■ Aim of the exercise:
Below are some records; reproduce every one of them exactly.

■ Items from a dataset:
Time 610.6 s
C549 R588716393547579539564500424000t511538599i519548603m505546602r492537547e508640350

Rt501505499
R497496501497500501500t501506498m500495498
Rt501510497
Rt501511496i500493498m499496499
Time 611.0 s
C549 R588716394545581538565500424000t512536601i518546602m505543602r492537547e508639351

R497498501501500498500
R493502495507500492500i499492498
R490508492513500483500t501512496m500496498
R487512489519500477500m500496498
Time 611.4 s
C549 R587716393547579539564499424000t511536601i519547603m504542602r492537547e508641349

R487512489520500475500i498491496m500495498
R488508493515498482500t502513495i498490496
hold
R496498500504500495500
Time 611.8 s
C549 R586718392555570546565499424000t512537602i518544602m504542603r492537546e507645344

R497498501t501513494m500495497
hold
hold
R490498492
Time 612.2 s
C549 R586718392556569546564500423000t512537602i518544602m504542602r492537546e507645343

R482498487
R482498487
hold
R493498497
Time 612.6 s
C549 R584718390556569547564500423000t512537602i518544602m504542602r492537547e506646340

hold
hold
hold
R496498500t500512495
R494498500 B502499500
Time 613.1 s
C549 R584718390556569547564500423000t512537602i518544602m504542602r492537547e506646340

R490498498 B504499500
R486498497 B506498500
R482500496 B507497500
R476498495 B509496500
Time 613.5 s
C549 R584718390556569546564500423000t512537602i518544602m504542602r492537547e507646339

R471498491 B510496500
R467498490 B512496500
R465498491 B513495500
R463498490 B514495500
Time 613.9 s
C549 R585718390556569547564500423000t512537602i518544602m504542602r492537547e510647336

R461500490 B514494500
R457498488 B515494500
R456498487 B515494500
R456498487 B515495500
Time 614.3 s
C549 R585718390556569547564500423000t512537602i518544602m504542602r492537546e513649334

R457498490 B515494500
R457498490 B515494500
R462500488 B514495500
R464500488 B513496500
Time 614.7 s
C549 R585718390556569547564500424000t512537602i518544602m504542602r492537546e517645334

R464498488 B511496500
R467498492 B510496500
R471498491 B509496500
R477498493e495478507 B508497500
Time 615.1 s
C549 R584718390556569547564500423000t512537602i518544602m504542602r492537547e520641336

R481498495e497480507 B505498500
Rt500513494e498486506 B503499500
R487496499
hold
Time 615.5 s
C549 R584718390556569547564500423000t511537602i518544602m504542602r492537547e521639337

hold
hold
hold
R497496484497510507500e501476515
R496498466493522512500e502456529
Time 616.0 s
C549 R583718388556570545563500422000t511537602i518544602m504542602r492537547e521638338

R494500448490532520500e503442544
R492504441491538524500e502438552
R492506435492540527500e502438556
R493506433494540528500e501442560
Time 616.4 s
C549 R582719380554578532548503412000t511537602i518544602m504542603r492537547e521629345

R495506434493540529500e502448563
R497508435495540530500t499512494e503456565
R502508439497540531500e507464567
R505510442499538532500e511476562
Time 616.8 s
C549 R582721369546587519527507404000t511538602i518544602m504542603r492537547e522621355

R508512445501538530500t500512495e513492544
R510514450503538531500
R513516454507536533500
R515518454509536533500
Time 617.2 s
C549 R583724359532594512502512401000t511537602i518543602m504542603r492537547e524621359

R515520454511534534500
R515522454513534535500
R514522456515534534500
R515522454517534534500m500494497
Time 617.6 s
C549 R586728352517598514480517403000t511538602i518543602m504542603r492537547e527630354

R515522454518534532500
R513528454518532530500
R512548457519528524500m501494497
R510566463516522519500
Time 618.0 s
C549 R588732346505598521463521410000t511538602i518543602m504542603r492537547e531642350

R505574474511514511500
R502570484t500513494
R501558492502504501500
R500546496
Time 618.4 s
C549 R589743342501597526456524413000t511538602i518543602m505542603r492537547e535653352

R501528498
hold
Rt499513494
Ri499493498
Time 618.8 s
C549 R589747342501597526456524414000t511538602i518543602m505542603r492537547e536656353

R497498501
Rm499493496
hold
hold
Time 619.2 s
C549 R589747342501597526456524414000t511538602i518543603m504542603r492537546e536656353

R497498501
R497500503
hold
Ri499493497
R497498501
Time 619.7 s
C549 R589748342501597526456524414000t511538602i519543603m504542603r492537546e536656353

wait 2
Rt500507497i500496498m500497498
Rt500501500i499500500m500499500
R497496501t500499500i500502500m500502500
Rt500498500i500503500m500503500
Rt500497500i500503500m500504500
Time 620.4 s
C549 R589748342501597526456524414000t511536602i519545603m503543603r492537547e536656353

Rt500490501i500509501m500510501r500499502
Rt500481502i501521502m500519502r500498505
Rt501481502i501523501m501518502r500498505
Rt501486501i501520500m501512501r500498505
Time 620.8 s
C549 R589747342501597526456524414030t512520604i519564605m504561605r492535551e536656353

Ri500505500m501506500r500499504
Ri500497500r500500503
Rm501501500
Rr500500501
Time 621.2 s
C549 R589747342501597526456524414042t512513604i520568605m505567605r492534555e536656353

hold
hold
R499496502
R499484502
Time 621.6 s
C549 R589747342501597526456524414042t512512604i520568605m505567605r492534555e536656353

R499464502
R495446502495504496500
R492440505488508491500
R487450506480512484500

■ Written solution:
Time 610.6 s
C549 R588716393547579539564500424000t511538599i519548603m505546602r492537547e508640350

Rt501505499
R497496501497500501500t501506498m500495498
Rt501510497
Rt501511496i500493498m499496499
Time 611.0 s
C549 R588716394545581538565500424000t512536601i518546602m505543602r492537547e508639351

R497498501501500498500
R493502495507500492500i499492498
R490508492513500483500t501512496m500496498
R487512489519500477500m500496498
Time 611.4 s
C549 R587716393547579539564499424000t511536601i519547603m504542602r492537547e508641349

R487512489520500475500i498491496m500495498
R488508493515498482500t502513495i498490496
hold
R496498500504500495500
Time 611.8 s
C549 R586718392555570546565499424000t512537602i518544602m504542603r492537546e507645344

R497498501t501513494m500495497
hold
hold
R490498492
Time 612.2 s
C549 R586718392556569546564500423000t512537602i518544602m504542602r492537546e507645343

R482498487
R482498487
hold
R493498497
Time 612.6 s
C549 R584718390556569547564500423000t512537602i518544602m504542602r492537547e506646340

hold
hold
hold
R496498500t500512495
R494498500 B502499500
Time 613.1 s
C549 R584718390556569547564500423000t512537602i518544602m504542602r492537547e506646340

R490498498 B504499500
R486498497 B506498500
R482500496 B507497500
R476498495 B509496500
Time 613.5 s
C549 R584718390556569546564500423000t512537602i518544602m504542602r492537547e507646339

R471498491 B510496500
R467498490 B512496500
R465498491 B513495500
R463498490 B514495500
Time 613.9 s
C549 R585718390556569547564500423000t512537602i518544602m504542602r492537547e510647336

R461500490 B514494500
R457498488 B515494500
R456498487 B515494500
R456498487 B515495500
Time 614.3 s
C549 R585718390556569547564500423000t512537602i518544602m504542602r492537546e513649334

R457498490 B515494500
R457498490 B515494500
R462500488 B514495500
R464500488 B513496500
Time 614.7 s
C549 R585718390556569547564500424000t512537602i518544602m504542602r492537546e517645334

R464498488 B511496500
R467498492 B510496500
R471498491 B509496500
R477498493e495478507 B508497500
Time 615.1 s
C549 R584718390556569547564500423000t512537602i518544602m504542602r492537547e520641336

R481498495e497480507 B505498500
Rt500513494e498486506 B503499500
R487496499
hold
Time 615.5 s
C549 R584718390556569547564500423000t511537602i518544602m504542602r492537547e521639337

hold
hold
hold
R497496484497510507500e501476515
R496498466493522512500e502456529
Time 616.0 s
C549 R583718388556570545563500422000t511537602i518544602m504542602r492537547e521638338

R494500448490532520500e503442544
R492504441491538524500e502438552
R492506435492540527500e502438556
R493506433494540528500e501442560
Time 616.4 s
C549 R582719380554578532548503412000t511537602i518544602m504542603r492537547e521629345

R495506434493540529500e502448563
R497508435495540530500t499512494e503456565
R502508439497540531500e507464567
R505510442499538532500e511476562
Time 616.8 s
C549 R582721369546587519527507404000t511538602i518544602m504542603r492537547e522621355

R508512445501538530500t500512495e513492544
R510514450503538531500
R513516454507536533500
R515518454509536533500
Time 617.2 s
C549 R583724359532594512502512401000t511537602i518543602m504542603r492537547e524621359

R515520454511534534500
R515522454513534535500
R514522456515534534500
R515522454517534534500m500494497
Time 617.6 s
C549 R586728352517598514480517403000t511538602i518543602m504542603r492537547e527630354

R515522454518534532500
R513528454518532530500
R512548457519528524500m501494497
R510566463516522519500
Time 618.0 s
C549 R588732346505598521463521410000t511538602i518543602m504542603r492537547e531642350

R505574474511514511500
R502570484t500513494
R501558492502504501500
R500546496
Time 618.4 s
C549 R589743342501597526456524413000t511538602i518543602m505542603r492537547e535653352

R501528498
hold
Rt499513494
Ri499493498
Time 618.8 s
C549 R589747342501597526456524414000t511538602i518543602m505542603r492537547e536656353

R497498501
Rm499493496
hold
hold
Time 619.2 s
C549 R589747342501597526456524414000t511538602i518543603m504542603r492537546e536656353

R497498501
R497500503
hold
Ri499493497
R497498501
Time 619.7 s
C549 R589748342501597526456524414000t511538602i519543603m504542603r492537546e536656353

wait 2
Rt500507497i500496498m500497498
Rt500501500i499500500m500499500
R497496501t500499500i500502500m500502500
Rt500498500i500503500m500503500
Rt500497500i500503500m500504500
Time 620.4 s
C549 R589748342501597526456524414000t511536602i519545603m503543603r492537547e536656353

Rt500490501i500509501m500510501r500499502
Rt500481502i501521502m500519502r500498505
Rt501481502i501523501m501518502r500498505
Rt501486501i501520500m501512501r500498505
Time 620.8 s
C549 R589747342501597526456524414030t512520604i519564605m504561605r492535551e536656353

Ri500505500m501506500r500499504
Ri500497500r500500503
Rm501501500
Rr500500501
Time 621.2 s
C549 R589747342501597526456524414042t512513604i520568605m505567605r492534555e536656353

hold
hold
R499496502
R499484502
Time 621.6 s
C549 R589747342501597526456524414042t512512604i520568605m505567605r492534555e536656353

R499464502
R495446502495504496500
R492440505488508491500
R487450506480512484500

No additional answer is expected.